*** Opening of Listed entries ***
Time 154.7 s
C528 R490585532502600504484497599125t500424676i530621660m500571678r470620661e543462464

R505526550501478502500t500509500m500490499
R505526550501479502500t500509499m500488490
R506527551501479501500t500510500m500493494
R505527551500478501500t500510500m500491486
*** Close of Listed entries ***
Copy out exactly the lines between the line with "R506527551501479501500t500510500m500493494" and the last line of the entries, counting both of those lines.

R506527551501479501500t500510500m500493494
R505527551500478501500t500510500m500491486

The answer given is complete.